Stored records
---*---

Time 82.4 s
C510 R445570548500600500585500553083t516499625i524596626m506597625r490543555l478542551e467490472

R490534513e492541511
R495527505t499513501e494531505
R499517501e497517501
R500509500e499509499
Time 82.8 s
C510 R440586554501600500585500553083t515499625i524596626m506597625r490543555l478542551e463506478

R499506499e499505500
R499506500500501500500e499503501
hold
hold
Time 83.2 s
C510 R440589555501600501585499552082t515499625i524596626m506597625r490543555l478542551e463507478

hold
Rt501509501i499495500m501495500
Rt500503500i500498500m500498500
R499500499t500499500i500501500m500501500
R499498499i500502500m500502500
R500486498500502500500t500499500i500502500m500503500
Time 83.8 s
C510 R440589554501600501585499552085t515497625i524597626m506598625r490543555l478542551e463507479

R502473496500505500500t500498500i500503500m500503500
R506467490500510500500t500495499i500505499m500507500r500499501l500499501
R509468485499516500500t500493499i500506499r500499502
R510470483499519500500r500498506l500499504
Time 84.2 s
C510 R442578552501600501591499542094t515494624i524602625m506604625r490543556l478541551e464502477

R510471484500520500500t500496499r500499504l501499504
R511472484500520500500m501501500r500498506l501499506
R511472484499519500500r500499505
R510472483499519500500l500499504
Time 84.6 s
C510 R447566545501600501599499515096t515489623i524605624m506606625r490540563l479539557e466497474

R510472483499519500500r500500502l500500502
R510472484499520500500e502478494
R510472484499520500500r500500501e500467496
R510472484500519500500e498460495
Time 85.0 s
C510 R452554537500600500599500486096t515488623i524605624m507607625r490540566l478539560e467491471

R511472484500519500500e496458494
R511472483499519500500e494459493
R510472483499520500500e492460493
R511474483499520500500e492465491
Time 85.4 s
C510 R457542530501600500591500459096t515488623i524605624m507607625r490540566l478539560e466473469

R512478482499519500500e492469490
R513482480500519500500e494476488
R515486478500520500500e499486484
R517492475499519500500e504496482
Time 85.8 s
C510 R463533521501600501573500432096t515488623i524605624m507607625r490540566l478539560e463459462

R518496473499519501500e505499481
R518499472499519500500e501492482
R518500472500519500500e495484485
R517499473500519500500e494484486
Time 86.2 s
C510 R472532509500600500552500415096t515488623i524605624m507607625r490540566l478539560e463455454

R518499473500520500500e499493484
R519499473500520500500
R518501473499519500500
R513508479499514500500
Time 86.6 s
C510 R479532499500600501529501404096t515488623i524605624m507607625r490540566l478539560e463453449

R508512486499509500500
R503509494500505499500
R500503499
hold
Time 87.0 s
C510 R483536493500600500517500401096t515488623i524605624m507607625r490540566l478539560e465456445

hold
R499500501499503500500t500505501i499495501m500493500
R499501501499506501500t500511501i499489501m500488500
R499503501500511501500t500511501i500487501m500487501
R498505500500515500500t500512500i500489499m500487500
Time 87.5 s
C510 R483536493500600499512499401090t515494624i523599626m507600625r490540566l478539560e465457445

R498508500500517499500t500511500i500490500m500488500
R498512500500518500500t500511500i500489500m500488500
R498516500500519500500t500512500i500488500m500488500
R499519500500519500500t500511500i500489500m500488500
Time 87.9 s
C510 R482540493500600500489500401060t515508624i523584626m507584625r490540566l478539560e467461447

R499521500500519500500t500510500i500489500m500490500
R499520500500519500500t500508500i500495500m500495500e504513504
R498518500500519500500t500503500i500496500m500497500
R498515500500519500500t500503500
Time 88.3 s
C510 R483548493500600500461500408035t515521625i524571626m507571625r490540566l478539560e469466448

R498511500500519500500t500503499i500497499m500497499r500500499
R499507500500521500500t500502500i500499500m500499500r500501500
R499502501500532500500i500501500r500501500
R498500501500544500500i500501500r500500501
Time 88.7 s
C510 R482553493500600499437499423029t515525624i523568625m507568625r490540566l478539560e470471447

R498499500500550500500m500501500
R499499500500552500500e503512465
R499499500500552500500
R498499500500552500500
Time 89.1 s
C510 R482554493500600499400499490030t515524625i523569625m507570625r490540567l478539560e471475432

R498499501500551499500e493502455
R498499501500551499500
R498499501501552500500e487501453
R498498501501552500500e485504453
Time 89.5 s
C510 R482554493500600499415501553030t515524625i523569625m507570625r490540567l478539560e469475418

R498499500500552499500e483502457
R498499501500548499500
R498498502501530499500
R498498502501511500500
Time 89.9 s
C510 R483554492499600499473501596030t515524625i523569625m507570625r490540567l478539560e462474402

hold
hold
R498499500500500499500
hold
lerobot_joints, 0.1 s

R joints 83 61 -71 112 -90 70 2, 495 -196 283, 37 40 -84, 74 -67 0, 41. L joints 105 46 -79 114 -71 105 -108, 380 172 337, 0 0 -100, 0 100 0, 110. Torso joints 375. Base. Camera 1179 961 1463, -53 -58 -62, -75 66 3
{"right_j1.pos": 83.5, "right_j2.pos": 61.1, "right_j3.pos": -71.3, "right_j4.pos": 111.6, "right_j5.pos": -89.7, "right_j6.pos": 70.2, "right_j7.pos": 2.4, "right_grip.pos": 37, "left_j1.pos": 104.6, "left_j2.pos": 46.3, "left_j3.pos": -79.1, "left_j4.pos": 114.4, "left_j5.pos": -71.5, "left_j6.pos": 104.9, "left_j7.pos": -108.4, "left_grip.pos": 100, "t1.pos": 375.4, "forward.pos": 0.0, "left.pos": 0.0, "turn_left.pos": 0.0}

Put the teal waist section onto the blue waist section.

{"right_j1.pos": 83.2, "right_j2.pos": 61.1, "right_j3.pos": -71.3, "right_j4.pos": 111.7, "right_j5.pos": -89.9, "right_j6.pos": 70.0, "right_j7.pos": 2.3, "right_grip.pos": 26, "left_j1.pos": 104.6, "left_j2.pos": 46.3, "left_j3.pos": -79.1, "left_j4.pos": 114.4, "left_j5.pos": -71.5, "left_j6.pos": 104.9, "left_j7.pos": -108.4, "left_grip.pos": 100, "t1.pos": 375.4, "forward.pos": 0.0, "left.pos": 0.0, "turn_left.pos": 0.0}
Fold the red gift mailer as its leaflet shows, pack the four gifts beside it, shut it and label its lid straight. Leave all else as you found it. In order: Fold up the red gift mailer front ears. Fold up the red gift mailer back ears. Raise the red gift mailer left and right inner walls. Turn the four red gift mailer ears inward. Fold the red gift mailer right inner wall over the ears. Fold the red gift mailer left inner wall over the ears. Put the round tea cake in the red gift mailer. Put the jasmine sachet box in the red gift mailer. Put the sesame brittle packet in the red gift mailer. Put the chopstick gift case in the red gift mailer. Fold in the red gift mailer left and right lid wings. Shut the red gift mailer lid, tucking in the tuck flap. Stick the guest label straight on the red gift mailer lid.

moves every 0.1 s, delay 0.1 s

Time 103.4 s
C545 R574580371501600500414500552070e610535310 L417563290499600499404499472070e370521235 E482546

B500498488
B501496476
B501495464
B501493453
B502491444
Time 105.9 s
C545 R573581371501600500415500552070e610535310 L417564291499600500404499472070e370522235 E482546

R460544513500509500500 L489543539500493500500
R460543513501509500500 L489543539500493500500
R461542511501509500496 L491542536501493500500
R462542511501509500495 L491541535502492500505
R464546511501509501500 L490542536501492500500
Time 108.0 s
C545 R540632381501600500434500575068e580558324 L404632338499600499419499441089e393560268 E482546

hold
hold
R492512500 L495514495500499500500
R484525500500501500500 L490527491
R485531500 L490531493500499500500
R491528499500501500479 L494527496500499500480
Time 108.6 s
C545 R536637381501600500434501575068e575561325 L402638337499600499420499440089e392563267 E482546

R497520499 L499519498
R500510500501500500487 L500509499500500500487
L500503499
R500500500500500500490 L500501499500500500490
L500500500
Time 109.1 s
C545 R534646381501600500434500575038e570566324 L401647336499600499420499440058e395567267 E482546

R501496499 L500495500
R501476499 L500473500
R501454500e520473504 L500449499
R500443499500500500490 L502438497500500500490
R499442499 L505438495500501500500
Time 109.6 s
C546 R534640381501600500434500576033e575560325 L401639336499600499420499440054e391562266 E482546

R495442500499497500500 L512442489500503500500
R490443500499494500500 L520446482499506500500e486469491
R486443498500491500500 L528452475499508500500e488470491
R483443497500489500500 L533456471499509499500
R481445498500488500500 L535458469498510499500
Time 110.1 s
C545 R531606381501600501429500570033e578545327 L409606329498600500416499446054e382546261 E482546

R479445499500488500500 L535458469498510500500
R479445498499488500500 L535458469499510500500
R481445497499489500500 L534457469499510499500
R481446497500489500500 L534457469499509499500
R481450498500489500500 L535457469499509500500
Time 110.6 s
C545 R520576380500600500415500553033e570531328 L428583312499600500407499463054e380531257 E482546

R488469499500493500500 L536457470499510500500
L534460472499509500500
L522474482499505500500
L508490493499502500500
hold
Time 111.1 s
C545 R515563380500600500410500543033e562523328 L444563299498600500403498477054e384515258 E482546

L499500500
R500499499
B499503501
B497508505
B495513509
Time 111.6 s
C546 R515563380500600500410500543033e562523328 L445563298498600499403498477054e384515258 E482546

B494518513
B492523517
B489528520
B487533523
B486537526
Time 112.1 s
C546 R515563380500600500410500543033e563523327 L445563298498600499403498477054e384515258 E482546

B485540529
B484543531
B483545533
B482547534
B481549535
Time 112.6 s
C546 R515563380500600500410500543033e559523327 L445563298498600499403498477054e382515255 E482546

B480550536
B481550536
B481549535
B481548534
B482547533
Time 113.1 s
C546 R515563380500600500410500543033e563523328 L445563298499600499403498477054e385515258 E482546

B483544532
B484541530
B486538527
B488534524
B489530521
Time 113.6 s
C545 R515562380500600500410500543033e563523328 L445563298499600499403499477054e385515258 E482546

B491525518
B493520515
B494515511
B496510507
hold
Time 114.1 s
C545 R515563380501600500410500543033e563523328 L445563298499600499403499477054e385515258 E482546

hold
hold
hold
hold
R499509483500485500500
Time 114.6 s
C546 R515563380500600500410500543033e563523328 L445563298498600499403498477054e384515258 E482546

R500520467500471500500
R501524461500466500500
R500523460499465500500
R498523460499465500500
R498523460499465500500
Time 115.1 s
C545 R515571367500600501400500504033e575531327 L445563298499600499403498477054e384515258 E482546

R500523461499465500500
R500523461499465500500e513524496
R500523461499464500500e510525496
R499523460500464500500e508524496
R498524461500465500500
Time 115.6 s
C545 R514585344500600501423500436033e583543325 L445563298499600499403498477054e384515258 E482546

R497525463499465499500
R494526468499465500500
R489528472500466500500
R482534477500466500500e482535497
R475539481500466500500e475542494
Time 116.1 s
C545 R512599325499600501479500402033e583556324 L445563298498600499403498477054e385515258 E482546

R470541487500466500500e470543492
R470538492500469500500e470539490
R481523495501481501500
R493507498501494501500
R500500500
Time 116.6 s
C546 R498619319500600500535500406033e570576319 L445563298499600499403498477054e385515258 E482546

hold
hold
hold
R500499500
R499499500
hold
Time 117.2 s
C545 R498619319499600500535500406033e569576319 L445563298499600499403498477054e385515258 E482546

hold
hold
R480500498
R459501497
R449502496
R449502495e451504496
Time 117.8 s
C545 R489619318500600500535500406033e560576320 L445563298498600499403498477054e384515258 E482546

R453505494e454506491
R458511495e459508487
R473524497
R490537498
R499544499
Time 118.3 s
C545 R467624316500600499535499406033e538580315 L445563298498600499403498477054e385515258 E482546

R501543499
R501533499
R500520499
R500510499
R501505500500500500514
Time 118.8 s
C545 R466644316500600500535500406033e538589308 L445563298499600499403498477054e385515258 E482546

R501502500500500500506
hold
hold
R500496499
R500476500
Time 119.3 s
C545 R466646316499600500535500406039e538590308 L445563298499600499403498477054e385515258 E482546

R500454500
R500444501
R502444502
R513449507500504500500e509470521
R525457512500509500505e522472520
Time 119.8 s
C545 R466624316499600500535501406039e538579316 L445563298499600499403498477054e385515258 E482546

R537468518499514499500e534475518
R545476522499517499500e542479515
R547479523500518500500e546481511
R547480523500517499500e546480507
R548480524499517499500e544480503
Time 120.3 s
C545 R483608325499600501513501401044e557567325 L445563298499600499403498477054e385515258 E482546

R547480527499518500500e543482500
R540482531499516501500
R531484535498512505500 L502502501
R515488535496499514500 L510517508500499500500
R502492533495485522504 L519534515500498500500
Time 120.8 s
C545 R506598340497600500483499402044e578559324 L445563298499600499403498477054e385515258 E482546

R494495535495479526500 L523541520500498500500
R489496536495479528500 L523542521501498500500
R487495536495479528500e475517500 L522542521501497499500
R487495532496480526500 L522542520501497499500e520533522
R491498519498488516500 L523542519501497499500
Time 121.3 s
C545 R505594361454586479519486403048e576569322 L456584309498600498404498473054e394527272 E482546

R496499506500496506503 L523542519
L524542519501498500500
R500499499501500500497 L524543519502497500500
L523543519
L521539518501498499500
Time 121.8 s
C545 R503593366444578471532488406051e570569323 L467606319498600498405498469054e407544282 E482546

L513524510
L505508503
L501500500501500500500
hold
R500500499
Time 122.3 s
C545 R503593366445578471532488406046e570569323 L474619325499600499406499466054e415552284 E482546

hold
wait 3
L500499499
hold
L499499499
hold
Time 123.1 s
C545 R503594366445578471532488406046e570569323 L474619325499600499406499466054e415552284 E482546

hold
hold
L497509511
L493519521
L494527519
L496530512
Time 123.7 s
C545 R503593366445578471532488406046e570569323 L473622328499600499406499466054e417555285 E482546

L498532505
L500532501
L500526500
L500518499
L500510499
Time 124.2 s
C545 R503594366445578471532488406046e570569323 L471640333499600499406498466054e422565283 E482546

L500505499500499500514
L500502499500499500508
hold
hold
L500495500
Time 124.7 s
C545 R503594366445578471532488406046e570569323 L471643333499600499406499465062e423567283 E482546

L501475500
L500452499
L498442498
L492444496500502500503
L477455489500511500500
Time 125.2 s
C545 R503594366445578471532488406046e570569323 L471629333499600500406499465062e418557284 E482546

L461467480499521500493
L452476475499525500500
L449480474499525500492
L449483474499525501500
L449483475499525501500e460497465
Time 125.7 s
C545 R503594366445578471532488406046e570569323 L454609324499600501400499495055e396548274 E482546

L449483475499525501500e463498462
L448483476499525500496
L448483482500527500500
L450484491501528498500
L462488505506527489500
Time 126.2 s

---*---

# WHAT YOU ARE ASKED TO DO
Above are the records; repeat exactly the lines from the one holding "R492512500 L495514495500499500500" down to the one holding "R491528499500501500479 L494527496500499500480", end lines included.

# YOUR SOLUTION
R492512500 L495514495500499500500
R484525500500501500500 L490527491
R485531500 L490531493500499500500
R491528499500501500479 L494527496500499500480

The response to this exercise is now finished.